Janine Pietsch

Personal information
- Full name: Janine Pietsch
- Nationality: Germany
- Born: 30 June 1982 (age 44) Berlin, Germany
- Height: 1.88 m (6 ft 2 in)
- Weight: 79 kg (174 lb)

Sport
- Sport: Swimming
- Strokes: backstroke
- Club: SC Delphin Ingolstadt

Medal record
Women's swimming
Representing Germany
World Championships (SC)
| Gold medal – first place | 2006 Shanghai | 50 m backstroke |
| Gold medal – first place | 2006 Shanghai | 100 m backstroke |
European Championships (LC)
| Gold medal – first place | 2006 Budapest | 50 m backstroke |
| Bronze medal – third place | 2006 Budapest | 100 m backstroke |
European Championships (SC)
| Gold medal – first place | 2006 Helsinki | 50 m backstroke |
| Gold medal – first place | 2006 Helsinki | 4x50 m medley |
| Gold medal – first place | 2007 Debrecen | 4x50 m medley |
| Silver medal – second place | 2001 Antwerp | 4x50 m medley |
| Silver medal – second place | 2002 Riesa | 4x50 m medley |
| Silver medal – second place | 2003 Dublin | 4x50 m medley |
| Silver medal – second place | 2004 Vienna | 4x50 m medley |
| Silver medal – second place | 2004 Vienna | 4x50 m medley |
| Silver medal – second place | 2005 Trieste | 50 m backstroke |
| Silver medal – second place | 2005 Trieste | 4x50 m medley |
| Silver medal – second place | 2007 Debrecen | 50 m backstroke |
| Bronze medal – third place | 2001 Antwerp | 4x50 m freestyle |
| Bronze medal – third place | 2001 Antwerp | 50 m backstroke |
| Bronze medal – third place | 2001 Antwerp | 100 m backstroke |
| Bronze medal – third place | 2002 Riesa | 4x50 m freestyle |
| Bronze medal – third place | 2002 Riesa | 50 m backstroke |
| Bronze medal – third place | 2005 Trieste | 100 m backstroke |
| Bronze medal – third place | 2007 Debrecen | 100 m backstroke |

= Janine Pietsch =

German swimmer

Janine Pietsch (born 30 June 1982 in Berlin) is a German backstroke swimmer. In the course of her career, she competed at the 2004 Summer Olympics in Athens, won two gold medals on the short course at the 2006 FINA World Swimming Championships, and four European gold medals.

==Career==

===2001–2005===
Pietsch's first success on an international stage was at the 2001 European Short Course Swimming Championships in Antwerp, where she won one silver medal, in the 4x50m medley and three bronze medals, in the 50m backstroke, 100m backstroke, and 4 × 100 m freestyle relay. She would win another silver and two more bronze medals the next year in 2002. Between 2003 and 2005 she would win a further five silvers and one bronze in three European short course championships. In 2004, she competed in her only Olympic race, the 100 m backstroke. She finished seventh in her heat, and 23rd overall.

===2006–2007===
2006 was the best year of her career. In April she competed in Shanghai at the 2006 FINA World Swimming Championships, where she won two gold medals, the 50m backstroke, and the 100m backstroke. She won both gold medals by exactly a quarter of a second over second place.

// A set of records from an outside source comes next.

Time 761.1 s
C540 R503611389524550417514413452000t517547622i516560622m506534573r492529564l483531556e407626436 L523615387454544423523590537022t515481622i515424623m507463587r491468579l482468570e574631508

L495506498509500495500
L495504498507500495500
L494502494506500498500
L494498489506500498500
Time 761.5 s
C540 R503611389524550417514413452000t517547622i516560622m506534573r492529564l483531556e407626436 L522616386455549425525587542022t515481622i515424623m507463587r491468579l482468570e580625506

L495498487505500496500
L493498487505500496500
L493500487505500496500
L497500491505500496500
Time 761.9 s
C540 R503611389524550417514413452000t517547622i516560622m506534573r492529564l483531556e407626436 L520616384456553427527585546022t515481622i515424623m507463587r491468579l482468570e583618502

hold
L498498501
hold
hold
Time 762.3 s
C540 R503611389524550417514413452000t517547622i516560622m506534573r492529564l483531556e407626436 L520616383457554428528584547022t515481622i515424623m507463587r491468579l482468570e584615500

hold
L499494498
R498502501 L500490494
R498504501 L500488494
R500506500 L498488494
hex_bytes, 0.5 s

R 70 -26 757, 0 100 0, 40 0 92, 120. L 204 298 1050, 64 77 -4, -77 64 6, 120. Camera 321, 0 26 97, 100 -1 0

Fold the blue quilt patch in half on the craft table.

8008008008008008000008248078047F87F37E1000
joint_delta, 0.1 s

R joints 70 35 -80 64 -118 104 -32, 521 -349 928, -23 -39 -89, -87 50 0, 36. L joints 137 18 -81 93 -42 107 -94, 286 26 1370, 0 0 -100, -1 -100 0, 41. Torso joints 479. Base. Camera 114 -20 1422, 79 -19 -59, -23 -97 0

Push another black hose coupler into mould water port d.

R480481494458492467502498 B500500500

In Budapest at the long-course 2006 European Aquatics Championships in late Summer, she won a gold medal in the 50m backstroke, and a bronze in the 100m backstroke. That December in Helsinki at the 2006 short-course European championships, she won two more gold medals, in the 50 m backstroke and 4x50m medley. In her last international success to date, at the 2007 short-course European championships she won gold in the 4x50m relay, silver in the 50m backstroke, and bronze in the 100m backstroke.

==Semi-retirement and personal life==
In 2008, Pietsch was diagnosed with breast cancer, and did not compete at the 2008 Summer Olympics as a result. However, she has not ruled out trying to qualify for the 2012 London Olympics. In 2010, she became a patron of the St. Mary's Hospital in Stuttgart.